The recommended port of entry into and out of India is Hyderabad (HYD) because it possesses the most sophisticated cold chain infrastructure in the country. The following are further aspects LifeConEx considered for the client’s unique requirements:

  • The major airlines operating in and out of HYD are all preferred carriers within the LifeConEx network, which means they have demonstrated a commitment to maintaining a high level of pharma storage and handling standards.
  • The primary ground handling agent at HYD understands the importance of tarmac considerations and knows that pharma and perishable shipments are different.
  • Trusted trucking networks with refrigerated capabilities can move pharma products from HYD to various parts of India domestically.
  • Dedicated electrical outlets are available for Unicoolers and Envirotainer e1s. Having access to electrical outlets can sometimes be a problem in ports with limited cold chain infrastructure.
  • Passive shipping systems are currently being handled by HYD, with the majority of the systems possessing validation times ranging from 72 to 120 hours.
  • The logistics routing from Canada to India is estimated at 96 hours with an additional customs clearance time of 96 to 120 hours.

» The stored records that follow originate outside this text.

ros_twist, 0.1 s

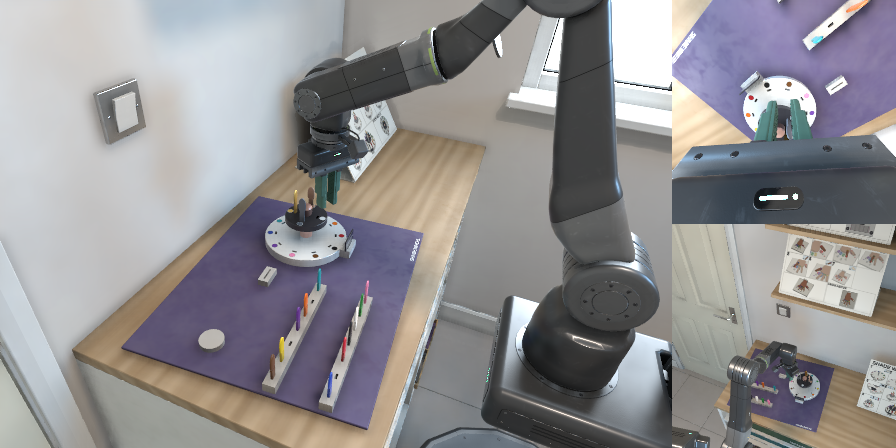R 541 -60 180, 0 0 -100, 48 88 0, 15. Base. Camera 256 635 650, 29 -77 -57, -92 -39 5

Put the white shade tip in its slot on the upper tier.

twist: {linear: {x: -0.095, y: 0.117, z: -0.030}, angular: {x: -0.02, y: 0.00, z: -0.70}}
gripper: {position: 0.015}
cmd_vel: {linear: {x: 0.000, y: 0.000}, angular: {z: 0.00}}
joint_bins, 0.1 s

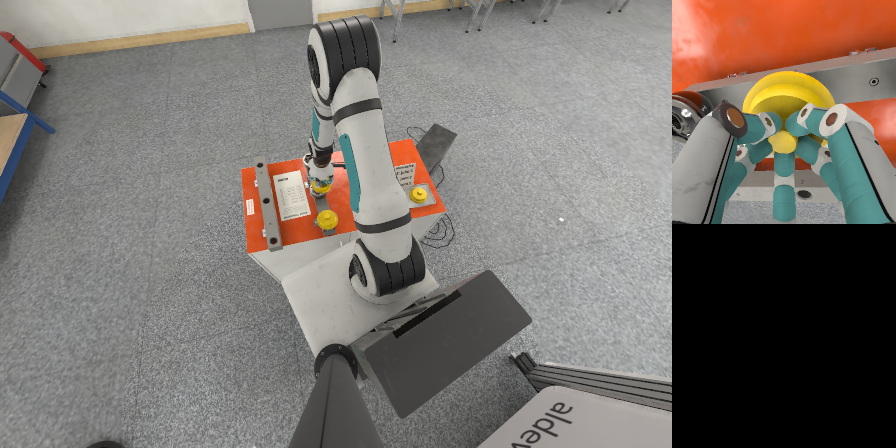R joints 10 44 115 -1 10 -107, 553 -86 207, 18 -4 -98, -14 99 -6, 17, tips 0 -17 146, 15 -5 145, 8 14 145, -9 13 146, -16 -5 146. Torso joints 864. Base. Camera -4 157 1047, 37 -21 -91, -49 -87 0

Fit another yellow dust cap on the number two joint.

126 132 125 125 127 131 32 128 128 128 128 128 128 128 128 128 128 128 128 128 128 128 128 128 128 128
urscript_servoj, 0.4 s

Step 2: Packaging System Analysis

LifeConEx compared the advantages, disadvantages and capabilities of the different types of thermal shipping systems available to the client and cross-referenced this data with the product stability data.

The container selected for thermal testing was the P-002 BioSphere, a polyurethane shipper manufactured by EnviroCooler. These shippers are designed to maintain a 2° to 8°C range for up to 183 hours utilising only frozen gel packs. 

Additional benefits of the selected container as it applied to the client’s chemotherapy medicine:

  • Premolded conduction blocks reduce temperature pockets.
  • The sliding ice tray separates coolant and product and directs thermal convection to designed locations of the cooler.
  • Interlocking walls, lids and bases reduce thermal convection between the external environment and the engineered internal atmosphere.
  • The convection engine employs predesigned cavities to use thermal convection as an engine to evenly move and disperse energy within the container.

Step 3: Packaging System Simulation

The goal was to target simulated product temperatures in measured locations between 2° and 8°C for a minimum of 120 hours, with allowable temperature excursions during the testing period of up to 25°C and down to 1°C.

Products would be preconditioned at 5°C (±3°C) for a minimum of 24 hours prior to test start. The simulated product temperatures were documented immediately prior to pack-out for testing. This was done because the handling of materials during product packing and test chamber loading could result in initial product temperatures falling outside the conditioning range.

A programmable temperature chamber was used to expose the shipper to the expected temperature extremes likely to be encountered during warm and cold weather shipments. Temperature values of the chamber, the interior of the shipper (multiple locations) and the simulated product were all recorded. Water was used to simulate frozen product for the minimum load (4L) and maximum load (70L) testing.

Solution

The end goal of the Canadian manufacturer was to test the packaging system to failure. Altogether, the three-step evaluation LifeConEx performed provided a holistic view of the packaging performance and set the basis for safe and efficient product transit. The client also needed proper documentation to present to various regulatory authorities — documentation, which LifeConEx established, that demonstrated that the client had a process in place to protect its product for 12 to 14 days.

Results

The final ISTA 7E packaging qualification report, combined with LifeConEx SOP integration, was utilised by the client to fulfill all requirements.

  • Upstream logistics and packaging integration created much faster turnaround on the project than what the client could have achieved internally.
  • A regulatory-compliant SOP was integrated and approved in conjunction with packaging selection and qualification.
  • Overall, the client vastly enhanced logistics practices while incurring a comparable cost to doing the work internally, which freed up many of its resources for other projects.